The sum of the roots is $(1 + i) + (1 - i) = 2$.
The product of the roots is $(1 + i)(1 - i) = 1^2 - i^2 = 1 - (-1) = 2$.
The quadratic equation is given by $x^2 - (\text{sum of roots})x + (\text{product of roots}) = 0$.
Substituting the values,we get $x^2 - 2x + 2 = 0$.

(B) Let $x$ be a non-zero rational number and $y$ be an irrational number.
Assume that the product $xy = r$,where $r$ is a rational number.
Since $x \neq 0$,we can write $y = \frac{r}{x}$.
Since $r$ is rational and $x$ is a non-zero rational,the quotient of two rational numbers is always a rational number.
This implies that $y$ must be a rational number,which contradicts the given condition that $y$ is an irrational number.
Therefore,the assumption that $xy$ is rational is false.
Hence,$xy$ must be an irrational number.
For example,if $x = 2$ and $y = \sqrt{3}$,then $xy = 2\sqrt{3}$,which is irrational.
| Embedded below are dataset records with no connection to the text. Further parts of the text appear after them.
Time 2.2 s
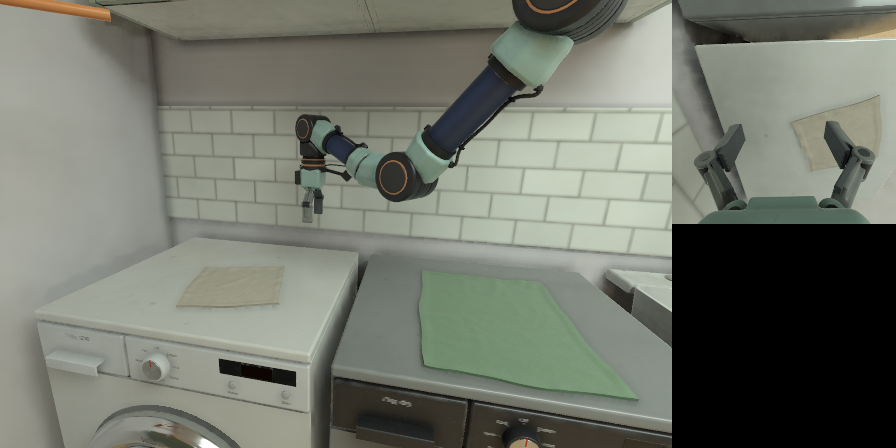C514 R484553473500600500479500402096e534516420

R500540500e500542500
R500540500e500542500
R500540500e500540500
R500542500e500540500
(B) For a complex number to be purely imaginary,its real part must be equal to $0$.
Given expression: $Z = \frac{2 + 3i \sin \theta}{1 - 2i \sin \theta}$
Multiply the numerator and denominator by the conjugate of the denominator $(1 + 2i \sin \theta)$:
$Z = \frac{(2 + 3i \sin \theta)(1 + 2i \sin \theta)}{(1 - 2i \sin \theta)(1 + 2i \sin \theta)}$
$Z = \frac{2 + 4i \sin \theta + 3i \sin \theta + 6i^2 \sin^2 \theta}{1 - (2i \sin \theta)^2}$
Since $i^2 = -1$:
$Z = \frac{2 + 7i \sin \theta - 6 \sin^2 \theta}{1 + 4 \sin^2 \theta}$
$Z = \frac{2 - 6 \sin^2 \theta}{1 + 4 \sin^2 \theta} + i \frac{7 \sin \theta}{1 + 4 \sin^2 \theta}$
Setting the real part to $0$:
$\frac{2 - 6 \sin^2 \theta}{1 + 4 \sin^2 \theta} = 0$
$2 - 6 \sin^2 \theta = 0$
$6 \sin^2 \theta = 2$
$\sin^2 \theta = \frac{1}{3}$
$\sin \theta = \pm \frac{1}{\sqrt{3}}$
Therefore,$\theta = \sin^{-1}\left(\frac{1}{\sqrt{3}}\right)$.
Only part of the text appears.